According to an interview with his daughter G. Budkhand, published in 1997, Gongor was the third child of a herder named Pürev, who lived in the a place called Dalai Choinkhor wangiin khoshuu what is today Jargalant sum of Khövsgöl Province. He was not particularly big as a child. He only had long fingers. Because he always ate a lot, he became a bit unpopular with his parents, and eventually was sent to Ikh Khüree. One day, he was summoned to the Bogd Khan, given fresh clothes, and after a while he was even made to marry a woman who worked as one of the Bogd Khan's seamstresses on the grounds that their fates were connected at least according to a horoscope by the Bogd Khan.

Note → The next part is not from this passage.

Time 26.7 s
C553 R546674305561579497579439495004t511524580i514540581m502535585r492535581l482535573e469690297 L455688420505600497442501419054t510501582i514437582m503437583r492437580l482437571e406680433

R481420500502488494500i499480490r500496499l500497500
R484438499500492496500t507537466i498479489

There is uncertainty around what Gongor's occupation at the Bogd Khan's court was: accountant and keeper of the Bogd Khan's elephant, the Bogd Khan's bodyguard, or wrestler. In 1913, he traveled to Russia with a delegation headed by Sain Noyon Khan Namnansüren. Later, he is said to have worked at the toll office.

Gongor had four children. He died in his home area in the late 1920s, before reaching the age of 50. His corpse is said to have been stolen during the funeral – at that time, the deceased were laid out in the steppe to be devoured by birds and other animals..

One of Gongor's grandsons, D. Davaanyam, is a well-known children's author in Mongolia.